The German mathematician Hermann Minkowski utilized the property of coordinate charts (maps from manifold to \mathbb{R}^4) in making a useful geometrical tool called Minkowski graph. The idea is that on a graph paper we have two dimensions at our disposal. And, the Lorentz transformation shows that if relative velocity between two frames is along x-axis then the map of the coordinates y and z to another coordinate system is identity. Therefore we consider the map from the events in the spacetime manifold to \mathbb{R}^2 space (our graph paper) which includes only two coordinates x and t as shown in the figure.


In this coordinate system (frame of reference), the event A has been assigned the coordinates (5,3). Also note that the time axis has been divided by the constant c and, here, we define one light second as the time taken by light to travel one meter (or inverse of c).

Now each point in this graph (coordinate system) represents an event in the spacetime manifold. As the consequence, the evolution of a particle in the spacetime is mapped to a trajectory in the graph (which is drawn by the observer at the origin). This trajectory is called the “world line” of the particle. On carefully examining the transformations, one can note that when the relative speed between two frames is greater than the constant c (which we now set to unity) then the factor \gamma becomes imaginary. Furthermore, the factor approaches infinity when the relative speed approaches unity. In relativistic dynamics the total energy of a free massive particle is directly proportional to \gamma. Hence it would require infinite amount of energy to accelerate a particle near the speed of light.

The slope of the trajectory in the Minkowski graph is the inverse of the speed of particle with respect to the observer (who is drawing the graph). Therefore the slope of the trajectory is always greater than unity in the graph because a massive particle cannot be accelerated to the speed of light. A light ray always follows the trajectory of straight line with unity slope. The Lorentz transformation makes sure that the trajectory of the light remains same in all the graphs, corresponding to various coordinate systems.

The Minkowski graph is quite helpful in comparing the physics from two frames.
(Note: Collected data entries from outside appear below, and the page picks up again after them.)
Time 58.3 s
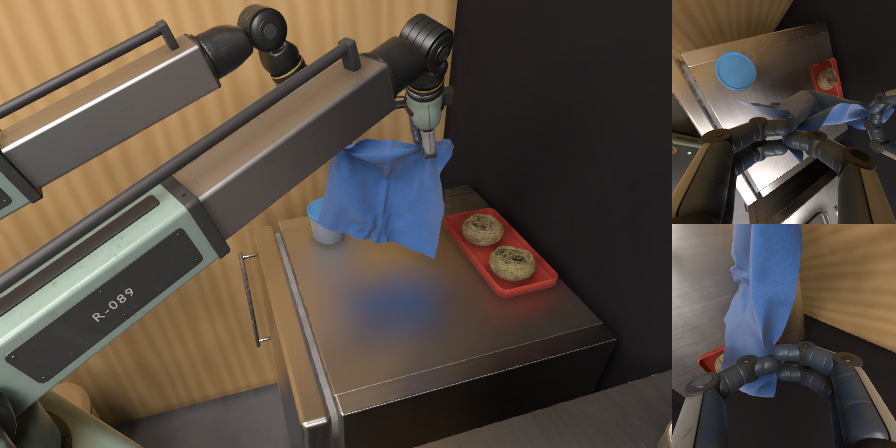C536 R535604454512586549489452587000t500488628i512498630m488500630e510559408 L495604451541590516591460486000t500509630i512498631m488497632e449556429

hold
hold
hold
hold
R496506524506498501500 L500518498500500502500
Consider two observers F and F’ moving with some relative speed.


Observer F uses her coordinate system to draw a Minkowski graph as shown in the figure above.

Now consider a massive particle at the origin with respect to the observer F’ (i.e x^\prime =0) from time t^\prime = 0 to t^\prime = 1. So how will F draw the world line of the particle in her coordinate system (or Minkowski graph)? As you might have guessed, we will use the Lorentz transformation (because we have to map the information given in F’ to F). In other words we have to find the equation of the particle in coordinates of F subjected to the constraints \Delta x^\prime = 0 and \Delta t^\prime = 1 in the coordinates of F’.

From the Lorentz transformation, the first constraint will give a trejectory equation \Delta t = \frac{\Delta x}{v} which F will interpret as the time axis of the observer F’ (because the line of constant x-coordinate giving t-axis and vice versa is a property of the orthogonal coordinate system in the \mathbb{R}^2 space). Therefore F will draw a straight line in her graph with slope as inverse of the relative speed. Let v=.6 meters per light second. The question now arises is that how will she mark the scale of that time axis in her coordinate system (or graph)? The second constraint gives a result that \Delta t = \frac{1}{\sqrt{1-v^2}} which means that a unit second in the coordinates of F’ is mapped t0 1.25 seconds in the coordinates of F. It means that the two events with a unit time separation at the origin in frame F’, are separated by 1.25 seconds in the frame F. Thus the graph of F will look like


The violet dots correspond to the events with unit time intervals and zero space displacements in F’ (hence it is the time axis for F’) while green dots in vertical line correspond to the events with unit time intervals and zero space displacements in F. Note that in the graph drawn by the observer F, the 15 units of her time is equal to the 12 units of the time in F’. It is consistent with the fact that \Delta t = 1.25\Delta t^\prime. This is why we say that moving clocks are slower.

Similarly, we can draw the x-axis of F’ in the coordinates of F using the same technique. Consider a situation in which \Delta t^\prime = 0 (simultaneous events) and \Delta x^\prime = 1. Using the Lorentz transformation and first constraint we get \Delta t = v\Delta x. This equation gives the x-axis of the observer F’ in the frame of F. Second constraint gives the relation \Delta x = \frac{1}{\sqrt{1-v^2}}. This means that a unit length (between two simultaneous events) in F’ is mapped to 1.25 meters in F. The graph now looks like

minkowskispacetimeThe violet line with lesser slope represents all the simultaneous events of F’ (with t^\prime = 0) in the coordinates of F where they are having different coordinate t. Thus simultaneity is a relative concept and depends of the frame of reference.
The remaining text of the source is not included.